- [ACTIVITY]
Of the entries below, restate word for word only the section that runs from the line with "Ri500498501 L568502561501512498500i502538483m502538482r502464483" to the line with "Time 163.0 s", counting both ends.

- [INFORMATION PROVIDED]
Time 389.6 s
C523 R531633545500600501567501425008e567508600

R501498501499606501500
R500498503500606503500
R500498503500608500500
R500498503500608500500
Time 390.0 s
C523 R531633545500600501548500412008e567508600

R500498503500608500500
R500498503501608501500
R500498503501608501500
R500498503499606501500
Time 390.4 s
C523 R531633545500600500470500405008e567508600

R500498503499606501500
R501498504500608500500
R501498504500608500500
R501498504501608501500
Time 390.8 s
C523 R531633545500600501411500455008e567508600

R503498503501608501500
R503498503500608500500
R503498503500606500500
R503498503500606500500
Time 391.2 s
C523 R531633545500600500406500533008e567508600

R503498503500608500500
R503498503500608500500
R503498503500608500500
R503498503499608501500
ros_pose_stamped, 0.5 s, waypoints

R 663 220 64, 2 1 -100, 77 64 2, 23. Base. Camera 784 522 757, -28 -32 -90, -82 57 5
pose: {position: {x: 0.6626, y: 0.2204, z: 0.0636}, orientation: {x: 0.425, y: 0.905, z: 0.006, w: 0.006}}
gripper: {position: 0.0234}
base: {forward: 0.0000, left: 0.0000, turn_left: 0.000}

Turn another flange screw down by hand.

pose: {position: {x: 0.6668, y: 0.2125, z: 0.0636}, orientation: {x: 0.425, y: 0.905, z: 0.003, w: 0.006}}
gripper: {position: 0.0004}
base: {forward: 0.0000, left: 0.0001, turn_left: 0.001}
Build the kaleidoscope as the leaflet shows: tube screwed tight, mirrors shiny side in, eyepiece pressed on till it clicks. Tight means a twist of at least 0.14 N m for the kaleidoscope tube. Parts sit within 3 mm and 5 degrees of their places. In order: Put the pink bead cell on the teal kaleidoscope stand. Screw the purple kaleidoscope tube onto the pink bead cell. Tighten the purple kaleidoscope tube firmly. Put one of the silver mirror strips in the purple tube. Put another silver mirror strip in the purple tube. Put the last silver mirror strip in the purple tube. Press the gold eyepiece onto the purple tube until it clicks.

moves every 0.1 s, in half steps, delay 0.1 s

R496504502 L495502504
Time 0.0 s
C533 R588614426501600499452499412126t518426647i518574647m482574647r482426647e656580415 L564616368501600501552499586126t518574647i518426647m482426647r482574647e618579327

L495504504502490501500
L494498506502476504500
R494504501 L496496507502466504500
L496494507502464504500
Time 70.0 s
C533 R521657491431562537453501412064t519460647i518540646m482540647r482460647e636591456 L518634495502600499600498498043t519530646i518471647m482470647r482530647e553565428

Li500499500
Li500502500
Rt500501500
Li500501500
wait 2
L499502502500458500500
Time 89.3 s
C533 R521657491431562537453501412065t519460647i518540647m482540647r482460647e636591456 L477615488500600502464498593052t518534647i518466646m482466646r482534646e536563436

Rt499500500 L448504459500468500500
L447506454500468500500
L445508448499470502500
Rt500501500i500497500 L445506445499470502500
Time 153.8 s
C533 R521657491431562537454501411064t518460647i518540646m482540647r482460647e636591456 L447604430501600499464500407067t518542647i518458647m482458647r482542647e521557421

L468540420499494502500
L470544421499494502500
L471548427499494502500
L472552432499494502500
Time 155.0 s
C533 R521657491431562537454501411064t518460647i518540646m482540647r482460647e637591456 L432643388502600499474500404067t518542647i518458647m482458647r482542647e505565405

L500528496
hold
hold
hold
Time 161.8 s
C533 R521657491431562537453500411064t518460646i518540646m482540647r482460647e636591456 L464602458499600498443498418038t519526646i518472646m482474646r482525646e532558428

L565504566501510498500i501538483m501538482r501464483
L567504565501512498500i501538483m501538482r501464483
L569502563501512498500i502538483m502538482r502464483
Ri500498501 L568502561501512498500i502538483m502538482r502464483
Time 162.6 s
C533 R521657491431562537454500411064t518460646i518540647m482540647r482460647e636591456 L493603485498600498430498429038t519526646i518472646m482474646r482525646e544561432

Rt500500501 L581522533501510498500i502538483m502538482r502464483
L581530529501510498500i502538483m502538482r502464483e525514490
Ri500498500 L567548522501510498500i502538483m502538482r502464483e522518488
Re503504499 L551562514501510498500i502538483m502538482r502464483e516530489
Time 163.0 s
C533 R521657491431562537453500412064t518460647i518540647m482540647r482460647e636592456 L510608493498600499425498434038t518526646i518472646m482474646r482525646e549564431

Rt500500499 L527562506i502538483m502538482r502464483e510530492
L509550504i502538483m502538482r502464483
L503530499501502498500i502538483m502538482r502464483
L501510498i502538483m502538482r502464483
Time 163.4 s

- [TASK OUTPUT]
Ri500498501 L568502561501512498500i502538483m502538482r502464483
Time 162.6 s
C533 R521657491431562537454500411064t518460646i518540647m482540647r482460647e636591456 L493603485498600498430498429038t519526646i518472646m482474646r482525646e544561432

Rt500500501 L581522533501510498500i502538483m502538482r502464483
L581530529501510498500i502538483m502538482r502464483e525514490
Ri500498500 L567548522501510498500i502538483m502538482r502464483e522518488
Re503504499 L551562514501510498500i502538483m502538482r502464483e516530489
Time 163.0 s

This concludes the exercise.